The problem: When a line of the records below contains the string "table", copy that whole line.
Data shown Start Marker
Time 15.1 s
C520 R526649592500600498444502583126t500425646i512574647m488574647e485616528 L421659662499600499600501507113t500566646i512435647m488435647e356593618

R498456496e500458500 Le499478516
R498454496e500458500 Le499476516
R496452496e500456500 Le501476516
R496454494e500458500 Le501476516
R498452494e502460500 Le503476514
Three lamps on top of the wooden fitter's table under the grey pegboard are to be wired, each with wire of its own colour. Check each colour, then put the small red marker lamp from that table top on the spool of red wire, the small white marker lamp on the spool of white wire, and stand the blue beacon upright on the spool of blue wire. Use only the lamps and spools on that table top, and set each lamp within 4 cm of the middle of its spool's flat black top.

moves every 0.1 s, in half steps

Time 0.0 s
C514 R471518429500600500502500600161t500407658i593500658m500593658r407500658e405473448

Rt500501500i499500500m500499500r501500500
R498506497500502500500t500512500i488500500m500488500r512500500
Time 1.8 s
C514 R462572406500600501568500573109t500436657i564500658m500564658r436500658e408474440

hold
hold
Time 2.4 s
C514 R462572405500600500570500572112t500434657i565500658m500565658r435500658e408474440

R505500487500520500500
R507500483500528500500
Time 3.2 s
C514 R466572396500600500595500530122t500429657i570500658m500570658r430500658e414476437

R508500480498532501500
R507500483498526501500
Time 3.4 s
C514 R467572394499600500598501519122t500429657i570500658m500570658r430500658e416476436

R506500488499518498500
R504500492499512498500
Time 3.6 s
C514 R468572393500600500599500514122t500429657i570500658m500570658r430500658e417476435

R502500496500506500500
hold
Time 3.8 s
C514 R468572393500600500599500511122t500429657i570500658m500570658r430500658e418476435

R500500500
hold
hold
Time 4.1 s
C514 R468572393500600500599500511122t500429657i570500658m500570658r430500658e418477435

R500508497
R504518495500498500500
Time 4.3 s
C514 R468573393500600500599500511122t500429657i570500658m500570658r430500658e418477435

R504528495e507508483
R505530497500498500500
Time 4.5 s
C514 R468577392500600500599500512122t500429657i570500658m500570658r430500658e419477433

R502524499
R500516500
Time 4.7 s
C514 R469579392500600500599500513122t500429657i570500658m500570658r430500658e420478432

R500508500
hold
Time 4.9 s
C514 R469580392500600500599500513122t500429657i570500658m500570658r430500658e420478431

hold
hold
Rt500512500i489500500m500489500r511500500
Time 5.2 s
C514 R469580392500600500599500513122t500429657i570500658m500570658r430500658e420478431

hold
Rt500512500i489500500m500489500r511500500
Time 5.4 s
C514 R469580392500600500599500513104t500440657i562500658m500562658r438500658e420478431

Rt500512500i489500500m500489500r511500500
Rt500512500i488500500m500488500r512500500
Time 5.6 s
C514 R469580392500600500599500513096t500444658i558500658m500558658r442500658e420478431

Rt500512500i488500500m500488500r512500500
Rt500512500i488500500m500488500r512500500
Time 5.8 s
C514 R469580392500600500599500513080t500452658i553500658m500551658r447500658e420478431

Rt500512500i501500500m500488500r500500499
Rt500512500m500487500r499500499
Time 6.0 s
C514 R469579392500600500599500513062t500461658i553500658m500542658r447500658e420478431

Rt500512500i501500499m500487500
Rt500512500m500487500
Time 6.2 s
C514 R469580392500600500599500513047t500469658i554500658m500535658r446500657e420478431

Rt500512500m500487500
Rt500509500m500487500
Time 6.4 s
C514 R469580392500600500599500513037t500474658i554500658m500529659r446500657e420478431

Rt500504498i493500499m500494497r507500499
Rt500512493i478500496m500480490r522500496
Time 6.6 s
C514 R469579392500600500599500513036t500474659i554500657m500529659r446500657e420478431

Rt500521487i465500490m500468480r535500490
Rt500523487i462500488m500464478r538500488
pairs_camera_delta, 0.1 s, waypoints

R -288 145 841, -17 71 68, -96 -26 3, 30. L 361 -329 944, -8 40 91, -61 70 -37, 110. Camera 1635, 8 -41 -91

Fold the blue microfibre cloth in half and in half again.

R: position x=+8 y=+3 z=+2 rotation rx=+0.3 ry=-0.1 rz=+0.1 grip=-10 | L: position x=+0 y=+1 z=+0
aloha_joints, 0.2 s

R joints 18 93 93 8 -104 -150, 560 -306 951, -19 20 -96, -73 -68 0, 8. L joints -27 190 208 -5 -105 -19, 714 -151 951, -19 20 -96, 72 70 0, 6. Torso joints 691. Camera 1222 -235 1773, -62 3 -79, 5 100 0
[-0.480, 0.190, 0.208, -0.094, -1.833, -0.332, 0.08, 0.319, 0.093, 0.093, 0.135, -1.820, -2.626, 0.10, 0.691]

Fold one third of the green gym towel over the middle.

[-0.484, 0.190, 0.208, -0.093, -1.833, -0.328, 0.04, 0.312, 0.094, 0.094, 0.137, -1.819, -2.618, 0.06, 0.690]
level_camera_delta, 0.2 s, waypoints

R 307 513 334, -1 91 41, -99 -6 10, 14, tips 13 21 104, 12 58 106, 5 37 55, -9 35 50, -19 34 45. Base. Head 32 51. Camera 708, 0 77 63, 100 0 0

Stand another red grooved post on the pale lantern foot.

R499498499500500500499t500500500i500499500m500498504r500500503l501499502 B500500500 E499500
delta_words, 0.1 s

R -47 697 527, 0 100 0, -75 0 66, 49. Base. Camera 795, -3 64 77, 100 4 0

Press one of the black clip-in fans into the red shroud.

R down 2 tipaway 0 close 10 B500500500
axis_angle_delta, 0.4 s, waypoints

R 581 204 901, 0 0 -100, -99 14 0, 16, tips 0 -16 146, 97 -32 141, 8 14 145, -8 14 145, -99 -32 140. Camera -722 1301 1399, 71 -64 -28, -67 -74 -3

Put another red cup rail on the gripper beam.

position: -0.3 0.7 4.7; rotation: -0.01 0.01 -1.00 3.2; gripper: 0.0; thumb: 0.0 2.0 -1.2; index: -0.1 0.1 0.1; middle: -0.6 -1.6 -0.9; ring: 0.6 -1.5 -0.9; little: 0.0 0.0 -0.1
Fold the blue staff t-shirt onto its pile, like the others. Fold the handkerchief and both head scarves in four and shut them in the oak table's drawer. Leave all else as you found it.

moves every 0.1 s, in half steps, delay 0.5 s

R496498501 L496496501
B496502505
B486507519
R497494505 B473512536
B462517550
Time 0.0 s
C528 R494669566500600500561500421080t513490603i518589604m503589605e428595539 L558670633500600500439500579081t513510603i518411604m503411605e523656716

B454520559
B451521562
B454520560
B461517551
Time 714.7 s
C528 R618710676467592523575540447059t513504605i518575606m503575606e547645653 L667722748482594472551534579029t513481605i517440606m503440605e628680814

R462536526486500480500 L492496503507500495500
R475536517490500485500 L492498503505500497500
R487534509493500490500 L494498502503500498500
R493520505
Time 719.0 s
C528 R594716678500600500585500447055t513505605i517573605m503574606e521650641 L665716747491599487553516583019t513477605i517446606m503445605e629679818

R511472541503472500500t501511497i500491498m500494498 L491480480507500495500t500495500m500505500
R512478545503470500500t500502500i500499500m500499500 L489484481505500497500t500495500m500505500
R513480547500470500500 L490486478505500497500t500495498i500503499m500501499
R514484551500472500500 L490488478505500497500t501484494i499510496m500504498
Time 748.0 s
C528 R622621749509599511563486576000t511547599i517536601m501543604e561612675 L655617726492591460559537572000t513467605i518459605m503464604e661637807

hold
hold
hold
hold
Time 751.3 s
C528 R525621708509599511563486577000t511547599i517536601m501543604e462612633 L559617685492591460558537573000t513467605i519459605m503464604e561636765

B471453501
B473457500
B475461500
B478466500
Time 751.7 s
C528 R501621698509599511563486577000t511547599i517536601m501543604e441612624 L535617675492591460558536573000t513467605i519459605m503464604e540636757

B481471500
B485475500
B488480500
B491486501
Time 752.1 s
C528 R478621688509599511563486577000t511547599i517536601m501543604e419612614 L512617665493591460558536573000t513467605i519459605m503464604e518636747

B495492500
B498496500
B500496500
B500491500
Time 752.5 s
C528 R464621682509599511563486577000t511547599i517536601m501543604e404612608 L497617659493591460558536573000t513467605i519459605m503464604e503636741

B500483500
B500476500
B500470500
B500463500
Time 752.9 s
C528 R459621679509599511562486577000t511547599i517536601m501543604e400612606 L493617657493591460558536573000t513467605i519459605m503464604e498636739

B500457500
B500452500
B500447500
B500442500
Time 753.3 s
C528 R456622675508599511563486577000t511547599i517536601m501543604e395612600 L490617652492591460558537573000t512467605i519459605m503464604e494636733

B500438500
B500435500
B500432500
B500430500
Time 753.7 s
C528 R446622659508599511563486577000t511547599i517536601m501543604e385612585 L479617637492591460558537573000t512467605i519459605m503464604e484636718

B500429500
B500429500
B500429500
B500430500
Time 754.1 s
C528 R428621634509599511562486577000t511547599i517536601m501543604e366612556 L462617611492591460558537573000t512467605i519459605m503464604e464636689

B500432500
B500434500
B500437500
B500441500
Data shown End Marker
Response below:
Three lamps on top of the wooden fitter's table under the grey pegboard are to be wired, each with wire of its own colour. Check each colour, then put the small red marker lamp from that table top on the spool of red wire, the small white marker lamp on the spool of white wire, and stand the blue beacon upright on the spool of blue wire. Use only the lamps and spools on that table top, and set each lamp within 4 cm of the middle of its spool's flat black top.
Fold the blue staff t-shirt onto its pile, like the others. Fold the handkerchief and both head scarves in four and shut them in the oak table's drawer. Leave all else as you found it.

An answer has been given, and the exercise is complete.